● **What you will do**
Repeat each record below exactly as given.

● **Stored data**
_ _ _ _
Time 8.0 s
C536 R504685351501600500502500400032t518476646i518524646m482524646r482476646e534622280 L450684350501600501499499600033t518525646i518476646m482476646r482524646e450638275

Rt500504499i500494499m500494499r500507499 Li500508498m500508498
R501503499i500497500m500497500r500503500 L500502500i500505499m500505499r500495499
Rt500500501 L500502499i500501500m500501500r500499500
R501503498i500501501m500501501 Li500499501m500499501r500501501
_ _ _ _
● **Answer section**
Time 8.0 s
C536 R504685351501600500502500400032t518476646i518524646m482524646r482476646e534622280 L450684350501600501499499600033t518525646i518476646m482476646r482524646e450638275

Rt500504499i500494499m500494499r500507499 Li500508498m500508498
R501503499i500497500m500497500r500503500 L500502500i500505499m500505499r500495499
Rt500500501 L500502499i500501500m500501500r500499500
R501503498i500501501m500501501 Li500499501m500499501r500501501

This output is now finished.